After the release of the English version on 14 August 2021, we remained busy throughout. It gives us great satisfaction to say that so many people, most of whom we did not know, tried to connect with us after reading the book. And then, in August 2022 we released the Hindi version. We never anticipated that the journey would unfold in the manner it did. We were forever aware of the nature of our pain even as it paved our way.
People talk about ‘catharsis’ – I think it’s overrated. Is it ever possible to find closure for something like this? Has writing about the experience been cathartic? What has it taken to put the book together – to think back and relive the agony of it all, the helplessness?
We completely agree with you. Catharsis is overrated. Closure never happens. At least that’s what we have felt so far. What happens is that you begin to live your life in a new way. With Blaze, right through its making and then after its release we could find a new logo (meaning) of our life. When people meet us after reading the book we have begun to discern some unknown or less-understood aspects of Divyansh’s personae through their reflections. If that is catharsis, maybe there is…

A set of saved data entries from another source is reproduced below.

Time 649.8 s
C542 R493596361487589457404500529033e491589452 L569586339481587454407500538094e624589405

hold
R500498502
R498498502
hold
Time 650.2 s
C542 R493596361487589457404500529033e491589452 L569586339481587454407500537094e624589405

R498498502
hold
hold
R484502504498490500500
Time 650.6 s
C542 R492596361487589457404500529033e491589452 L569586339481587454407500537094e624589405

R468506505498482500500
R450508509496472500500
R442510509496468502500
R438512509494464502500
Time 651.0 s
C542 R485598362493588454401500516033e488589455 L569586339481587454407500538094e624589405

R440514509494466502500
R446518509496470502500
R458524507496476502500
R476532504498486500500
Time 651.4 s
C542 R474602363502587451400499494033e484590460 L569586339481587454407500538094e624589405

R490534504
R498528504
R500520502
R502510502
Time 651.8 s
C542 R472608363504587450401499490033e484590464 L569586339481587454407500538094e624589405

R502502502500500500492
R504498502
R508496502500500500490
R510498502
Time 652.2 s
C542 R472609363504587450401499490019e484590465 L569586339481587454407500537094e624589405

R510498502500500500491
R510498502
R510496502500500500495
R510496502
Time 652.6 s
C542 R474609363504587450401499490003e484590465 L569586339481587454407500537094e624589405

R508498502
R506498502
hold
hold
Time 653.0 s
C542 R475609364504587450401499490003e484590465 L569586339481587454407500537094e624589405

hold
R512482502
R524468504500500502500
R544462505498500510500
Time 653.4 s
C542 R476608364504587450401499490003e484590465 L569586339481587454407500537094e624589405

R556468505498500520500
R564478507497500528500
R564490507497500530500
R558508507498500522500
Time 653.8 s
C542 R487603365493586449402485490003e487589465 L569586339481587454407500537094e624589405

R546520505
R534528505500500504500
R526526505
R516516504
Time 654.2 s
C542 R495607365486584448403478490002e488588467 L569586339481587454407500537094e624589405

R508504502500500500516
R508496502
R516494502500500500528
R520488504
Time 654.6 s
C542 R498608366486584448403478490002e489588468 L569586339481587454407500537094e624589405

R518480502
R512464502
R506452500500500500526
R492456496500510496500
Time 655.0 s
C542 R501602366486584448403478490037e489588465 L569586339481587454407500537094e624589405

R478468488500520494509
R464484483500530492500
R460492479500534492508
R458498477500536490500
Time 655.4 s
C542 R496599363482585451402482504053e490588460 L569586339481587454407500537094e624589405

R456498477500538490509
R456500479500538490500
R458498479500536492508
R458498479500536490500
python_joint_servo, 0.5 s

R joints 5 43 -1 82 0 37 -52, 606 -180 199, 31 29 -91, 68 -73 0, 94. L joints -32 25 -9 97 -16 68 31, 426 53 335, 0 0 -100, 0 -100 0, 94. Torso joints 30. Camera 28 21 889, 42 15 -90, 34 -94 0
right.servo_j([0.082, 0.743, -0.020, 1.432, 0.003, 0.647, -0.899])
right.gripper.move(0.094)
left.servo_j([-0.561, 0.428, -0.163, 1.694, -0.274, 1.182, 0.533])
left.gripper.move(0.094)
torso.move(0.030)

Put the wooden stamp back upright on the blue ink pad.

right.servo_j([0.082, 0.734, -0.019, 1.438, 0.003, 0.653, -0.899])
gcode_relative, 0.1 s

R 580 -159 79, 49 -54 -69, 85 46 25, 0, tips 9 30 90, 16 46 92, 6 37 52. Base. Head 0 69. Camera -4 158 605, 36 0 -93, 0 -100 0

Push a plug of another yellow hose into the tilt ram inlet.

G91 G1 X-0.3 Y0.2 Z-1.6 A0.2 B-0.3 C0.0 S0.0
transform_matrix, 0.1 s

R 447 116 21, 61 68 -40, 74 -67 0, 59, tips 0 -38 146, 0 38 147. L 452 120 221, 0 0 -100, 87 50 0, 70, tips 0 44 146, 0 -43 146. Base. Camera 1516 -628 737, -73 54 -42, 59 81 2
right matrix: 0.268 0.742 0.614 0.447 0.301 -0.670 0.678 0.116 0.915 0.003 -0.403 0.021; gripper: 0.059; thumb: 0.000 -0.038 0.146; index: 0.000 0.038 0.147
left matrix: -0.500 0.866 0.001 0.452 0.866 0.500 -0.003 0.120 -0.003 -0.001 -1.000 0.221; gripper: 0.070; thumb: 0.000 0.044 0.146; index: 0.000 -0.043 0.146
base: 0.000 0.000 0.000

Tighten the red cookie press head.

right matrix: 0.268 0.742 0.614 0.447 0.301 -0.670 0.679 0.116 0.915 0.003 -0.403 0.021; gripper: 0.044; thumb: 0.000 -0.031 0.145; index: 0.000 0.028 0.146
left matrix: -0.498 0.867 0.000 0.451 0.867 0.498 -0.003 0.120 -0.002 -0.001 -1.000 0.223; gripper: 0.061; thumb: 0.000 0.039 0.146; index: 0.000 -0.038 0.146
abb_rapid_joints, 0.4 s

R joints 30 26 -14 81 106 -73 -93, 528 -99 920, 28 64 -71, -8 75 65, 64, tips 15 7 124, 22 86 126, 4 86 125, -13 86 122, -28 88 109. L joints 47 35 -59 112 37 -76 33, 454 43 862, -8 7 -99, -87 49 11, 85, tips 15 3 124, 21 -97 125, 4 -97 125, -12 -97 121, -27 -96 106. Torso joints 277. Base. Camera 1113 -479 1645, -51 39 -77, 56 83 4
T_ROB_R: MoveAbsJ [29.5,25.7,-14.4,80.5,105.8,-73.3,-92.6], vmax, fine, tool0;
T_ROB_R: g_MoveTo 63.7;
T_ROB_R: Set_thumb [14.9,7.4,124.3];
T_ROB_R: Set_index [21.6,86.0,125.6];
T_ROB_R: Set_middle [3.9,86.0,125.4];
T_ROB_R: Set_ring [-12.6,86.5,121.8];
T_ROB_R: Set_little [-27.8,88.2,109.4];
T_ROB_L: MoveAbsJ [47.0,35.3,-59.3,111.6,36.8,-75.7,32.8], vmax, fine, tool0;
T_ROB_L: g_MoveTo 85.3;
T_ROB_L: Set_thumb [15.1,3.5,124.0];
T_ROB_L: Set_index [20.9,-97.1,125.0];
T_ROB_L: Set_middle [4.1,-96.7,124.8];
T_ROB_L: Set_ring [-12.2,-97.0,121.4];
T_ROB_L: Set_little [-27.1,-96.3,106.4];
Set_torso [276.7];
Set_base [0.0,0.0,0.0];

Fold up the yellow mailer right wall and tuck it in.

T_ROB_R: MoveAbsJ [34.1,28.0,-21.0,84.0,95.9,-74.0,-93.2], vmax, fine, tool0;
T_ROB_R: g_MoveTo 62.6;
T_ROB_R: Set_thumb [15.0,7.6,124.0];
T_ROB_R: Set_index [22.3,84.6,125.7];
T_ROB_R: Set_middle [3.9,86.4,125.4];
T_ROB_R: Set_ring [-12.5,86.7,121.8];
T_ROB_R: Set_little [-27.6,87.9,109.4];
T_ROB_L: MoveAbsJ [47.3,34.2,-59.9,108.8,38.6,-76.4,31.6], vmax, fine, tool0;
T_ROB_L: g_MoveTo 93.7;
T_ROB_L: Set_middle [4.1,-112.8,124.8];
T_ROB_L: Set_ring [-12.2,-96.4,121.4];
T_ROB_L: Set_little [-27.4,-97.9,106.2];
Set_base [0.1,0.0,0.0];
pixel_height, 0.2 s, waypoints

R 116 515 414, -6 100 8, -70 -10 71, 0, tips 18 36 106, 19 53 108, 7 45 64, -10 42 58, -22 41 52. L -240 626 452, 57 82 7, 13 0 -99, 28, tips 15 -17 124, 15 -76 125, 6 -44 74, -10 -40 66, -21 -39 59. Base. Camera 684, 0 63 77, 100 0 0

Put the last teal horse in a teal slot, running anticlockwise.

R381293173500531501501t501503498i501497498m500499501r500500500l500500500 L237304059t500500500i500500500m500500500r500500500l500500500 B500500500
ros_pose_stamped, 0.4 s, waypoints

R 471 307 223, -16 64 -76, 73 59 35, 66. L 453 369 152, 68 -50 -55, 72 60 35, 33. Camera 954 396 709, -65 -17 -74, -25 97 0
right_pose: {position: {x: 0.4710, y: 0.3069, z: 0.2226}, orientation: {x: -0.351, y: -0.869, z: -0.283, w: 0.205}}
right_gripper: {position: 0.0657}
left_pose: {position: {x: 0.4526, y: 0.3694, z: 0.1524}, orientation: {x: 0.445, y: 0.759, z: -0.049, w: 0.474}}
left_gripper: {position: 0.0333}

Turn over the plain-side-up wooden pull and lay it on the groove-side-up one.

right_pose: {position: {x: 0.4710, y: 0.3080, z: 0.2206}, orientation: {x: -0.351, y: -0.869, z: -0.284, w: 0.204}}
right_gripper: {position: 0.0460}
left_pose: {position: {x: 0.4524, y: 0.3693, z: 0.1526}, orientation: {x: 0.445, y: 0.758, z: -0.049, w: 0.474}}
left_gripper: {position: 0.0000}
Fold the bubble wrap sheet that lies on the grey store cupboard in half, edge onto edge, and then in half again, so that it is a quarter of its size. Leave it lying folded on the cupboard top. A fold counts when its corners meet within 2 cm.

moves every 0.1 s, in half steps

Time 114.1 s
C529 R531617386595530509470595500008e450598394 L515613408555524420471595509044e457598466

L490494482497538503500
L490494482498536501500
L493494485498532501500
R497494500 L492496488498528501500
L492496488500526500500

Yes, when we look back and relive the agony of it all, as you say, the feeling of helplessness overwhelms us. It will continue to linger. Even if it gives a meaning to us, bringing Divyansh’s story to the world cannot and will never take away the pain of losing our son. But along the way, we have also discerned the unfolding of a grand universal design when we get to see a common thread connecting various life events of our son and ours as well. That seems for a purpose. As they say, when you learn how to die, you learn how to live. This common thread stitching all these events together made us learn this maxim.
Life doesn’t give you free lessons. And if we say we got our share of lessons from life, we must have paid the price for it. Blaze is a testimony to this.
There are a couple of ideas that Divyansh speaks about and that I discerned even in your writing – God and karma. Do you think these words make sense in the light of what you went through, what he went through? How do you deal with the idea of a God who does not spare a young man? (Couldn’t God – if She is all-knowing, omnipotent – have prevented the misdiagnosis in the US?) How can the end of a young life be justified with something like karma?
The concept of existence of God, which we initially had, has evolved over time. As you must have noted in the book, like any other parents, we too cursed God and lamented His inability to save our son from the catastrophe. ‘Why me?’, ‘What have we done?’ – these questions tormented us. The best form of realisation of God happens when we approach and worship Him without any sense of insecurity or any desire of His blessings to fulfil our wishes. That’s when, to our mind, one realises Him fully. Remember what Divyansh wrote in his poem, ‘Catharsis’. Let me quote a few lines: I will sing your praises/I will find you in my soul/But I will neither question You/Nor the ways of Your works.
To be honest, along with Divyansh, we too tried to live this thought as long as he fought his nemesis, and ever since he left us.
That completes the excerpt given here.